Cloudy Bay viticulturist Jim White has a little confession to make. He hates eating grapes.

Cloudy Bay Secrets

The word that needs to be emphasised here, however, is “eating” because the grapes are White’s babies, which each season he and the estate mangers help to protect and nurture on the vines. Then winemakers Tim Heath, Nick Blampied-Lane and Sarah Burton have the job of pressing them and later blending the precious barrel contents to make the wine.

But before that, there’s much grape tasting to be done, which like wine tasting, is vital to producing good wine.

Cloudy Bay has 200 hectares of grapes, and another 200 hectares of grower vineyards spread throughout the Wairau Valley. White spends much of his time driving from vineyard to vineyard, tasting and checking the grapes, until he judges them to be just right.

Sauvignon Blanc, says White, “is an incredibly naked wine. What you taste on the vine you taste in the wine” which is why “fruit quality is everything to us”. And why many grapes must be eaten, including a lot of under-ripe, tart fruit, before perfect juicy goodness explodes in the mouth.

“Our job is to catch sauvignon blanc on the ideal day. We have a two day window to get the flavor right,” White says.

Then it’s full production mode. The sauvignon blanc grapes are sourced from estate and grower vineyards in the Rapaura, Fairhall, Renwick and Brancott sub-regions of the Wairau Valley and harvested by machine. There are several reasons for not picking by hand. It allows Cloudy Bay to harvest the grapes at dawn and dusk, when the fruit is still cool which means the grapes retain their vibrancy. Machine harvesting also breaks the skins which helps extract phenolic compounds from the skin. When these compounds make contact with yeast it ferments and creates a passionfruit flavour that has helped create Cloudy Bay sauvignon for what it is today, and “shown to be an important part of the wine style”.

Spring frosts are a viticultural challenge where temperatures can get to minus 2 degrees celsius on the ground. When frost threatens helicopters are used to fly over the vines and stir up the cold air so it doesn’t settle. The rotors blow the warm air from up high down to the ground to ensure the temperature is not below zero.

It’s a crucial time when the vines are flowering or in bud. The new tendrils and shoots are incredibly delicate and vulnerable to frost, and if “frosted” they won’t produce fruit.

Last year Cloudy Bay had seven helicopter callouts which adds up in cost, but as White points out “you can lose an entire crop in an evening here”.

“Spring time is pretty scary. It comes down to how much you are willing to risk? We have high value fruit and we really need to make sure we protect that,” he says.

White sums up the 2012 season as “nerve wracking”. It started as a record-breaking season but not for the reasons one would like. Summer had the lowest temperature and sunshine levels Marlborough had experienced in 80 years with the cool conditions resulting in poor flower set, reducing yields by 25 per cent.

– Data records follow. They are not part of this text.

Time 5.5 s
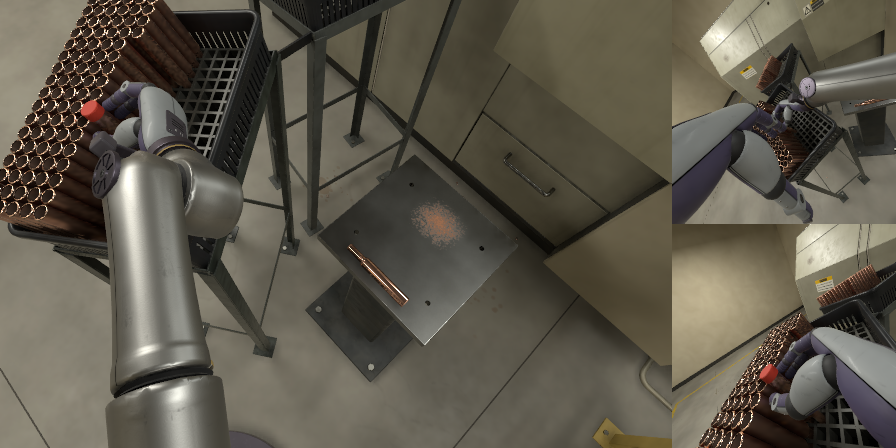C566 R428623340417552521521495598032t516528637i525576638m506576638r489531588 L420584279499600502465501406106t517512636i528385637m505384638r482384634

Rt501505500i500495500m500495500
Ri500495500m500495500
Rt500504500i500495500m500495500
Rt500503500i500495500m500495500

“There was a time during the season when it was hard to believe the fruit was ever going to ripen,” says White.

However, autumn provided a month of mild, sunny and dry weather which relieved all concerns.

With cold growing season temperatures there is a risk of acquiring an edge of unripe, green characters in Sauvignon Blanc.

Cloudy Bay vineyards are located on stony, free draining soils and these sites act as heat traps, helping the fruit achieve optimal ripeness. Cloudy Bay’s carefully selected vineyards have produced consistently ripe, attractive flavours in its 2012 wines.

Harvest commenced two weeks later than average but allowed for excellent flavour development without any associated increase in alcohol.

“The flavours that I saw in our vineyards were some of the strongest I have seen in my eight years at Cloudy Bay,” says winemaker Tim Heath. “It was a season that really put your decision making to the test but it had all the ingredients that a winery team would have on their harvest ‘wish list’ … a sense of excitement, low yields, long slow ripening, and resulting wines with excellent concentration and balance.”